Guadalupana

DSCN0802In 2007, El Centro Hispano de Todos los Santos had moved into our first storefront.  As December approached, we began to plan how we would celebrate Christmas.  Already, a good part of our congregation was from México and Guatemala.  There was no way not to stop to celebrate the feast of “La Guadalupana”.  We hired us some Mariachis.  In a tiny plot of dirt in the middle of concrete we planted plastic roses and we made a banner of Guadalupe.  We processed down Davie Blvd for a block and half while people looked on quite confused–a woman priest, deliciously sweet acolytes, Mariachis. Then, we placed the banner in the middle of that beautiful dollar store garden of roses; we sang and prayed for a while longer and rejoiced at what we were discovering about who we were.

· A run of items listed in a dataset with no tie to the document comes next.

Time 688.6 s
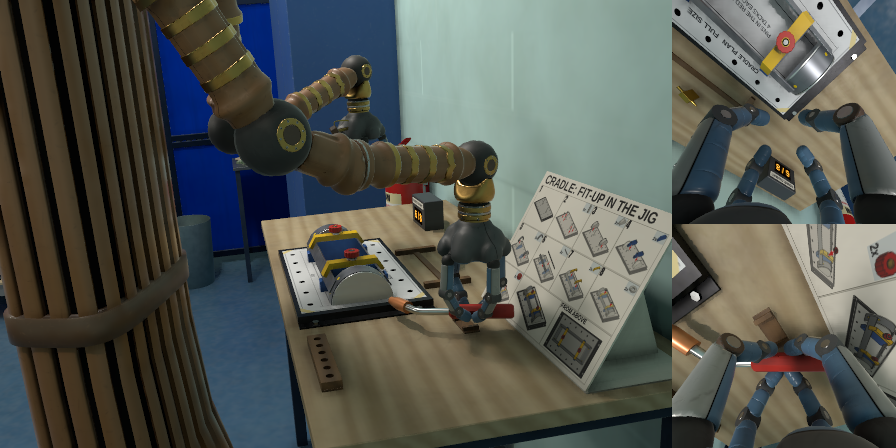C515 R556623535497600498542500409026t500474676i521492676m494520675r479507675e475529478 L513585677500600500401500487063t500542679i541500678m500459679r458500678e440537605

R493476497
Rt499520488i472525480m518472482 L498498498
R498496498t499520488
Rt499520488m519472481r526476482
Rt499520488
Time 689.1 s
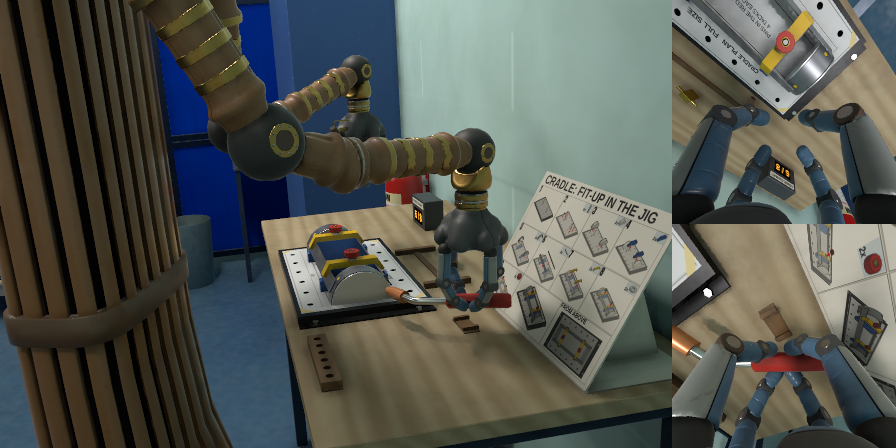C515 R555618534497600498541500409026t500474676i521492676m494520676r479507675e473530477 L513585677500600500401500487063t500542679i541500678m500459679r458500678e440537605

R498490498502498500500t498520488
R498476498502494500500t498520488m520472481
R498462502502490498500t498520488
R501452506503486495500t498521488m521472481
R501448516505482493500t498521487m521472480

Last night found us at St Ambrose with 75 people–children, babies, members of All Saints and St Ambrose and  El Centro.  Again, we processed, and celebrated and had wonderful tamales and hot chocolate like they’re prepared in México. We are still our ragged, lovely, faithful and struggling selves.

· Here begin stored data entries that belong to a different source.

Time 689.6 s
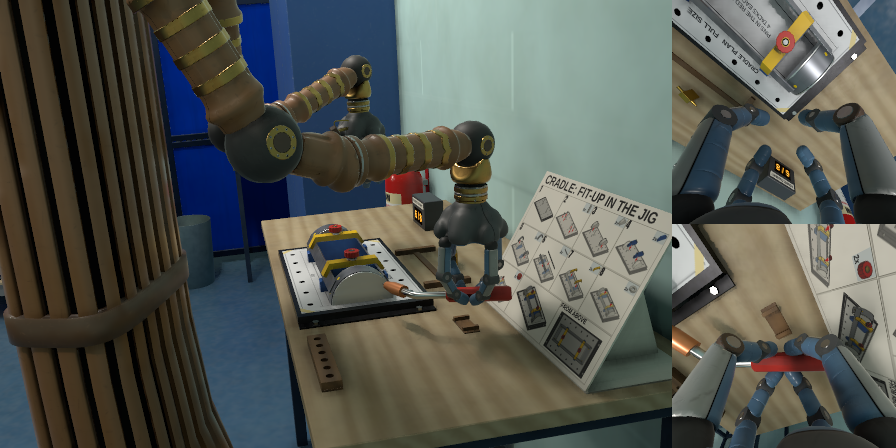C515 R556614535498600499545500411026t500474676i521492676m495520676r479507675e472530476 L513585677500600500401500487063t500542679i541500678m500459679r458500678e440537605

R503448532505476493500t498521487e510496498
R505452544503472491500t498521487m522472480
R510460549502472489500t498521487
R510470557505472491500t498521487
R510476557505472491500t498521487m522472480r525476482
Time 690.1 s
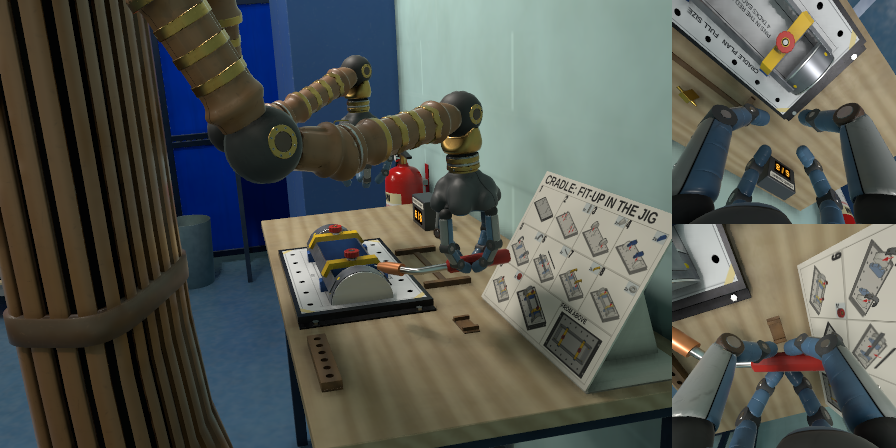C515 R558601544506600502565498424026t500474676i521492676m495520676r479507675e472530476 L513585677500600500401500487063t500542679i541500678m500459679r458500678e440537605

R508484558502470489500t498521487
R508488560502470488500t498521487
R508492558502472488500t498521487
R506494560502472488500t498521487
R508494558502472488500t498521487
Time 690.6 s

DSCN0812The loveliest moment of the evening came when just about everyone was in the parish hall, feasting on tamales and hot chocolate the women of El Centro had prepared earlier in the day.  I was doing a few last things in the sacristy.  Unlike other years, we did not hire a group of Mariachis to play for the serenade.  Instead, two young men, relatives of one of our parishioners, came to play the music of this feast day.  Now, the two stood in front of the altar at St Ambrose, almost alone, singing their hearts out, continuing their serenade to the Guadalupana.

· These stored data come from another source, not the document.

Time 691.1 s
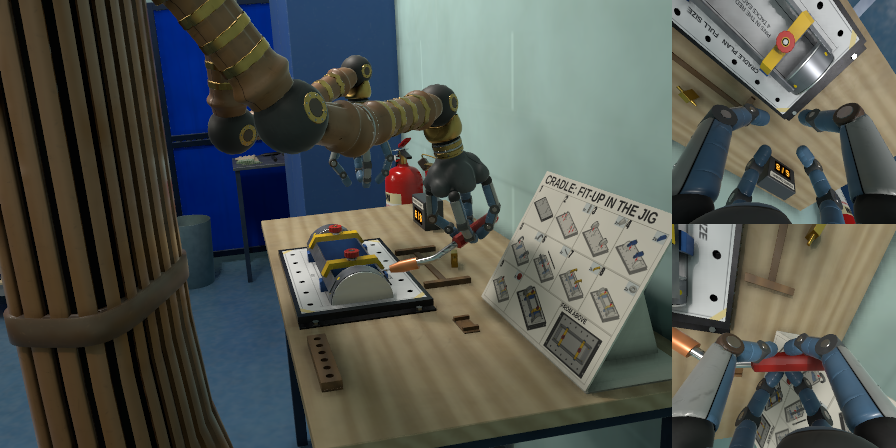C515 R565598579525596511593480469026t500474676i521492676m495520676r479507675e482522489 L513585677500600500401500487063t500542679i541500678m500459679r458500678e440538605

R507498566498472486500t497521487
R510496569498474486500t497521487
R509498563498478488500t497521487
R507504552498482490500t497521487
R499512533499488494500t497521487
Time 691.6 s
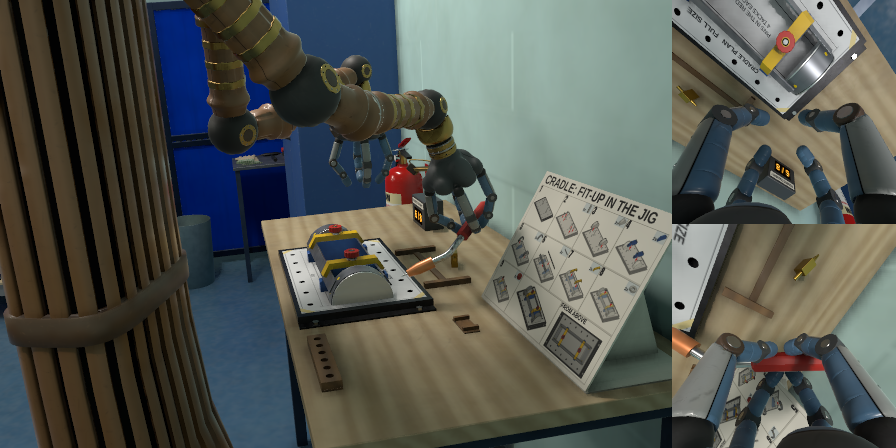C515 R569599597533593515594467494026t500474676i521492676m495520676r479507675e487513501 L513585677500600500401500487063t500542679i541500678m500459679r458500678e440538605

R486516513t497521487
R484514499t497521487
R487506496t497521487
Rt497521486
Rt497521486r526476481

I haven’t quite figured out why I was so moved.  Maybe it was the simplicity.  Maybe it was because after all the words have been said and all the rites observed, there is something essential about song as our expression of faith.  Their harmony was not sophisticated but it was earnest and careful.  They were not singing for an audience, they were singing from the heart.   In the quiet of a busy evening in December, I stood for a little while and allowed myself to listen with gratitude to the voices of angels singing in the sanctuary of the little church I have been so blessed to pastor.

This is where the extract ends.